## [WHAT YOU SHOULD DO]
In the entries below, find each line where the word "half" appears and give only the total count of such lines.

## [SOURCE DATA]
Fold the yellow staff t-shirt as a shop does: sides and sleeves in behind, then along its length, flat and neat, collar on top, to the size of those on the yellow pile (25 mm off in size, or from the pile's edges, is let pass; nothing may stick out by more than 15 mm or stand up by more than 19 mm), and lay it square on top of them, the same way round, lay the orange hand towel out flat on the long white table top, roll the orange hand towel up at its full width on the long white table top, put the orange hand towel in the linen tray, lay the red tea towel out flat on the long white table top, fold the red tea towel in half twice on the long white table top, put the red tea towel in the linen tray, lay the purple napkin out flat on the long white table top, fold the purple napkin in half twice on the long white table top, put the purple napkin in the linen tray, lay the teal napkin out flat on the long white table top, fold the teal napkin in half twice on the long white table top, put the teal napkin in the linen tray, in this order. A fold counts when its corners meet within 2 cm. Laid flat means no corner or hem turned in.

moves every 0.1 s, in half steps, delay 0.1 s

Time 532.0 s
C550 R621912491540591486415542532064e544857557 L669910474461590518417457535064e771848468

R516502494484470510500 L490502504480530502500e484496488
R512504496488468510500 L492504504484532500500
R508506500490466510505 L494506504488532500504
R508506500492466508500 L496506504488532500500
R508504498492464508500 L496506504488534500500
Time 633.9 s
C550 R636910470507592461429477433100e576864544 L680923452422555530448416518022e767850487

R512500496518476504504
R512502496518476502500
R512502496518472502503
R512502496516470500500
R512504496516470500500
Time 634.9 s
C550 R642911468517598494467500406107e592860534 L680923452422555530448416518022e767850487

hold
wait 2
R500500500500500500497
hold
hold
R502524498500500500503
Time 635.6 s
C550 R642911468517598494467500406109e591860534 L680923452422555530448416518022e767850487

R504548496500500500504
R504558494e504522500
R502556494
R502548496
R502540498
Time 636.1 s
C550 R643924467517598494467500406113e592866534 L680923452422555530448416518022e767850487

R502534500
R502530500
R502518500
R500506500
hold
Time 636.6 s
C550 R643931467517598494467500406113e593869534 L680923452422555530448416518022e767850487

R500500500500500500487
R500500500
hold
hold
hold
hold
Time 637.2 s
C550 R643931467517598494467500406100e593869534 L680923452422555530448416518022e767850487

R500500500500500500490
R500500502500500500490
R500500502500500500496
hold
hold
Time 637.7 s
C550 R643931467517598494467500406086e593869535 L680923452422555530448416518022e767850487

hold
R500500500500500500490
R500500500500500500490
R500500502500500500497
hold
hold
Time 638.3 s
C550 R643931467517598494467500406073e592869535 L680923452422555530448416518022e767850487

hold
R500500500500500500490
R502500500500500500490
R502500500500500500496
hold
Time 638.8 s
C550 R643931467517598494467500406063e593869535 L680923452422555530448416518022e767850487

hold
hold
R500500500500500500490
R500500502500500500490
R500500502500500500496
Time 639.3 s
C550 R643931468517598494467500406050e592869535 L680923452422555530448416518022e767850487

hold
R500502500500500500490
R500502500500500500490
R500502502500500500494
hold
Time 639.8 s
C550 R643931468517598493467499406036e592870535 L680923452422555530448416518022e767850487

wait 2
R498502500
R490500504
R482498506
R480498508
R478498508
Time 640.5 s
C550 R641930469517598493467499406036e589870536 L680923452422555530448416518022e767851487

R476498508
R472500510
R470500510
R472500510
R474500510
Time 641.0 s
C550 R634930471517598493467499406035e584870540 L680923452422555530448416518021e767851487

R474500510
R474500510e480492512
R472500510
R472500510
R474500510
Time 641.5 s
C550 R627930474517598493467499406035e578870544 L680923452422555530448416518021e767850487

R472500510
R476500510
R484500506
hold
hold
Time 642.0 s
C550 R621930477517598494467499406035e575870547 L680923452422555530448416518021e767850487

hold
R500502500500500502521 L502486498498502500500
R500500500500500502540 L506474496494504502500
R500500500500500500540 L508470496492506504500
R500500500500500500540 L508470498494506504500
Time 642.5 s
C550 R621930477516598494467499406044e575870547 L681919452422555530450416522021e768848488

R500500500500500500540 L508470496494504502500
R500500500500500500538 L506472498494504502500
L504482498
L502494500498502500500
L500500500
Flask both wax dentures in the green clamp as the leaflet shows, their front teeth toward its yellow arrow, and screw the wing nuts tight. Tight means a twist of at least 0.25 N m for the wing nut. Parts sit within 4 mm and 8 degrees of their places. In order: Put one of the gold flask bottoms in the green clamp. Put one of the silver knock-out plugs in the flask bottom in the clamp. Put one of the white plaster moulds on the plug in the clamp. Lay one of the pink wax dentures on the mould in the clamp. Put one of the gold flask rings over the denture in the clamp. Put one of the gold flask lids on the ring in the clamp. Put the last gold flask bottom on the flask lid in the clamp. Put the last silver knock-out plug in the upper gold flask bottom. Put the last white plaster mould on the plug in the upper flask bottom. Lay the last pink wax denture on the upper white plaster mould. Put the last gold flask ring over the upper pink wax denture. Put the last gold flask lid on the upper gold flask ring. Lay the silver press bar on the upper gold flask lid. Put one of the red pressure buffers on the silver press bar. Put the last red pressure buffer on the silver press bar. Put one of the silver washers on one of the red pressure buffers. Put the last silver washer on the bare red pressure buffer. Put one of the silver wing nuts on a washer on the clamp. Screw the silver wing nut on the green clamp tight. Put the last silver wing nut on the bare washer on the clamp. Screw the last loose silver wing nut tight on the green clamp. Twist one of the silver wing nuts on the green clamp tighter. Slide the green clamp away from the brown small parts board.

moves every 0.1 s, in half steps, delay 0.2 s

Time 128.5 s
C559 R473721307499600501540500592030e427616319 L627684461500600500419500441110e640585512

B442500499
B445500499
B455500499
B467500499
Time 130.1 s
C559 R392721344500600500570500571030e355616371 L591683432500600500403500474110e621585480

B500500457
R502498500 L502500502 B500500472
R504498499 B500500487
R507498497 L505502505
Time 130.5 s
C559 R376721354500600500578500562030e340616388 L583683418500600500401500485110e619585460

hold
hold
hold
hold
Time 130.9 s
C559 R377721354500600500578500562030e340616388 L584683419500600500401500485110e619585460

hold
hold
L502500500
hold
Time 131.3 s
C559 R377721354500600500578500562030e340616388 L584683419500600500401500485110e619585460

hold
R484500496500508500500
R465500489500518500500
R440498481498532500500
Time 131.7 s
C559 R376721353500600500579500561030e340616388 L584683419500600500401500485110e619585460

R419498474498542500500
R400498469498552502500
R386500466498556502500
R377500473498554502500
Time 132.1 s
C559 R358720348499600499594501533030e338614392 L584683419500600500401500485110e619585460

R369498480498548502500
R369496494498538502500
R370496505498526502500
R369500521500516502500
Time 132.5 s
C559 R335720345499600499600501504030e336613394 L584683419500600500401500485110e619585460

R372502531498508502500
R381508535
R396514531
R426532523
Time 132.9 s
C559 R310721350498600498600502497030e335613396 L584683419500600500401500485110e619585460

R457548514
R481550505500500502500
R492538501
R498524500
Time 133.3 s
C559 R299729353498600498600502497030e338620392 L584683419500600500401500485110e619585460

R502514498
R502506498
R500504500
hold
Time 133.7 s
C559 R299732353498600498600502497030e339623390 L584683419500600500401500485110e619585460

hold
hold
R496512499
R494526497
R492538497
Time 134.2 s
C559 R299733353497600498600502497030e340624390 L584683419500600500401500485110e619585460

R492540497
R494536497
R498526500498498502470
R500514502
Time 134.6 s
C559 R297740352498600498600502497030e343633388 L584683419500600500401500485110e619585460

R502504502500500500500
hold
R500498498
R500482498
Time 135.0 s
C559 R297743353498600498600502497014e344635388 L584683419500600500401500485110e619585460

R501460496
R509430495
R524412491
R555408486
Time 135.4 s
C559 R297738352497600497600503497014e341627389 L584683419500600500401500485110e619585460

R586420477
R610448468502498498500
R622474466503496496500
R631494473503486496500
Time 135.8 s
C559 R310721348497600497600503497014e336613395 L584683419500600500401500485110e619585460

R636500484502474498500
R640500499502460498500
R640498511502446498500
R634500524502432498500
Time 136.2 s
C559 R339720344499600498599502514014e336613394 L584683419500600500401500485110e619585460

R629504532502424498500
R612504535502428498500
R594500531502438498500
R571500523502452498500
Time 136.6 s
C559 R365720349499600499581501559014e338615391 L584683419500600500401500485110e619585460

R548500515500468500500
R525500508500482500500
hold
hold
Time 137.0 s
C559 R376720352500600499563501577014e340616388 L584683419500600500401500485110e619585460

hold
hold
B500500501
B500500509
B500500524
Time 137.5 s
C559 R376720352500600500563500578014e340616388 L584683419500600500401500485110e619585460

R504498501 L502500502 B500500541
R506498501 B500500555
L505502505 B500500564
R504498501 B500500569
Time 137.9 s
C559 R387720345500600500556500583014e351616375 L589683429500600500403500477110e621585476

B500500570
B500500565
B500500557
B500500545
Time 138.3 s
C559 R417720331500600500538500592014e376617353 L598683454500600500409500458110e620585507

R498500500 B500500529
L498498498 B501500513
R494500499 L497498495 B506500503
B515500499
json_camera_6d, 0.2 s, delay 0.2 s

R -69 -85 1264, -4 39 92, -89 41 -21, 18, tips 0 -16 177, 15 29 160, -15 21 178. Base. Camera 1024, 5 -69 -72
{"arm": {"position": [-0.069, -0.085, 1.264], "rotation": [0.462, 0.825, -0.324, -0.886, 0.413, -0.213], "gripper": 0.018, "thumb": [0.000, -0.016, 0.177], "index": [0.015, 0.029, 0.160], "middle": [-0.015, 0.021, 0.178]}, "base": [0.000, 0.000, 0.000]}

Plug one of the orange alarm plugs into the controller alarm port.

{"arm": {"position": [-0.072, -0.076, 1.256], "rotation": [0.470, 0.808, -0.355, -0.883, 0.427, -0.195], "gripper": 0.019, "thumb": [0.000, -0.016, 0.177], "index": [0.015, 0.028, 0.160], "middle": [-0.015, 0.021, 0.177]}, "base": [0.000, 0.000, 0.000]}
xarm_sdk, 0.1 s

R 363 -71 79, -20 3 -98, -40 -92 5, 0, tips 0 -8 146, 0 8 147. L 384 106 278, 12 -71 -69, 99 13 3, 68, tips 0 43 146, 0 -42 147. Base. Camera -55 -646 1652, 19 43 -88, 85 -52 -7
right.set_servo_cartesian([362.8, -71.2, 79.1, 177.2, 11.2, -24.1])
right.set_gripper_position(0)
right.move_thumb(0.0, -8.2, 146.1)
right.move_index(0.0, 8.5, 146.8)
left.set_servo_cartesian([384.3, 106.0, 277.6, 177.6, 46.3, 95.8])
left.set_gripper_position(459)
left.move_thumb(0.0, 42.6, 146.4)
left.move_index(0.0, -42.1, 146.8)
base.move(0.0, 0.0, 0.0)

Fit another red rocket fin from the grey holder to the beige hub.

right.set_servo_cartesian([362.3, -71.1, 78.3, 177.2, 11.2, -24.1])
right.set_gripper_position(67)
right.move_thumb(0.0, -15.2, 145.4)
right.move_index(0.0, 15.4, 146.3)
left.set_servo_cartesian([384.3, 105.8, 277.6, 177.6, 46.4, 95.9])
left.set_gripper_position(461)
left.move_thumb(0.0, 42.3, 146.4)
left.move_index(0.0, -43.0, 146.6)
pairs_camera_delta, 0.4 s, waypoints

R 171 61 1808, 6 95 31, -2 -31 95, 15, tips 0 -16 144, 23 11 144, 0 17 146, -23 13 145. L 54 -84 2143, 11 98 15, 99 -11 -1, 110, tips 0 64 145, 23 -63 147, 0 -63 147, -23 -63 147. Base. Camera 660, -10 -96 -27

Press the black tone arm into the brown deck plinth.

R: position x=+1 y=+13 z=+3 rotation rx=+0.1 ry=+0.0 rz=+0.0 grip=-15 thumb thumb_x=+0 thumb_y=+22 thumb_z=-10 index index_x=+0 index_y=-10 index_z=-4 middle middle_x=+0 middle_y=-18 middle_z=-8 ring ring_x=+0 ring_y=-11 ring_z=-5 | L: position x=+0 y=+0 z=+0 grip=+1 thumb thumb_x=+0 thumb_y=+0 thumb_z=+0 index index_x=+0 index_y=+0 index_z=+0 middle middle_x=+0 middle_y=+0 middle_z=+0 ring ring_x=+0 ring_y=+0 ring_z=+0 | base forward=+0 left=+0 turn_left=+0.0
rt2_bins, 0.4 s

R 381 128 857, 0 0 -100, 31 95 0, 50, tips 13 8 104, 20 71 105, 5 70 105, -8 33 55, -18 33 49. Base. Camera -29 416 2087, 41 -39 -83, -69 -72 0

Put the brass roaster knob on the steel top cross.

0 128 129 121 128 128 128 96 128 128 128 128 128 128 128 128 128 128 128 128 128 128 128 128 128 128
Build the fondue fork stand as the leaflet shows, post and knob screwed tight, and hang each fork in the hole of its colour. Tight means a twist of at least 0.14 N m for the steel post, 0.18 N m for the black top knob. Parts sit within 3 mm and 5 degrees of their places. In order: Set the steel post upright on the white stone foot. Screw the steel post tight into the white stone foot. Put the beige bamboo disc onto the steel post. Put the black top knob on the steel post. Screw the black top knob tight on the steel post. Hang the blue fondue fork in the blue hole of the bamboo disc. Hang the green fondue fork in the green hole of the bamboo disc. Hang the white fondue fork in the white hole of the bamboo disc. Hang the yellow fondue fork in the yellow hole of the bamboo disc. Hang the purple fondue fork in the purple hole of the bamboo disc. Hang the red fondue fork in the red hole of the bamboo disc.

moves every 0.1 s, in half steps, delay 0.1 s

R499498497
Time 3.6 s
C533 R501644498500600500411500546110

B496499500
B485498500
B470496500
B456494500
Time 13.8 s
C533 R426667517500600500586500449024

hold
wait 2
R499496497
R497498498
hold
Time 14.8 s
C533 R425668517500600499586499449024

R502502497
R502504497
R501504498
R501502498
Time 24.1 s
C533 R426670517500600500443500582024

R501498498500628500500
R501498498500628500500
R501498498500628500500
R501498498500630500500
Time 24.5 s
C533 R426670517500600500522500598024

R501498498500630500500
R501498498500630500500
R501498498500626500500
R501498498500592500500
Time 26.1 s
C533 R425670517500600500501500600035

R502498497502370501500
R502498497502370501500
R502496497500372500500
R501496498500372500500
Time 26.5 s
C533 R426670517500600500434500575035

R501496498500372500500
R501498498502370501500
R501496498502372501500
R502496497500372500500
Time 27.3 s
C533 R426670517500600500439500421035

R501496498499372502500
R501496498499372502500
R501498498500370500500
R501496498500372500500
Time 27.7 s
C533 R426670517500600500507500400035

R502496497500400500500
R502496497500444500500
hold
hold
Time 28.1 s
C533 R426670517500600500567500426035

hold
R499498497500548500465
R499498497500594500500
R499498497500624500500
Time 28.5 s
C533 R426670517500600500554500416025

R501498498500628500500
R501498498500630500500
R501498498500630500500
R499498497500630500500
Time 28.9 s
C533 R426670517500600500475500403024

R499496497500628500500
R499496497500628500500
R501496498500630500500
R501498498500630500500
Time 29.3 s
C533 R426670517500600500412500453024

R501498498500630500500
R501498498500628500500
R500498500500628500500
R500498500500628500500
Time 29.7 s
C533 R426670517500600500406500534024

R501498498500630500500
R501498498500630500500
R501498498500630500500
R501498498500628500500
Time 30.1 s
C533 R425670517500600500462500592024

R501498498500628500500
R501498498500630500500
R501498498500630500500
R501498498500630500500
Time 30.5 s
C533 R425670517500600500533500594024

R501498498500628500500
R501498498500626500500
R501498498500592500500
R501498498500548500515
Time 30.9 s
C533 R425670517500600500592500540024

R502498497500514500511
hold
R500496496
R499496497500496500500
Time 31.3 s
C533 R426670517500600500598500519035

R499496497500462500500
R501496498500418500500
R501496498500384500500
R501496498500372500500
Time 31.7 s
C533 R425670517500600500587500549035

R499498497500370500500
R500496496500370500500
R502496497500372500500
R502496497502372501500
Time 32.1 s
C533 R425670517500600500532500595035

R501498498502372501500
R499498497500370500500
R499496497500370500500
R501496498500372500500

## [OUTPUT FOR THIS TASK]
4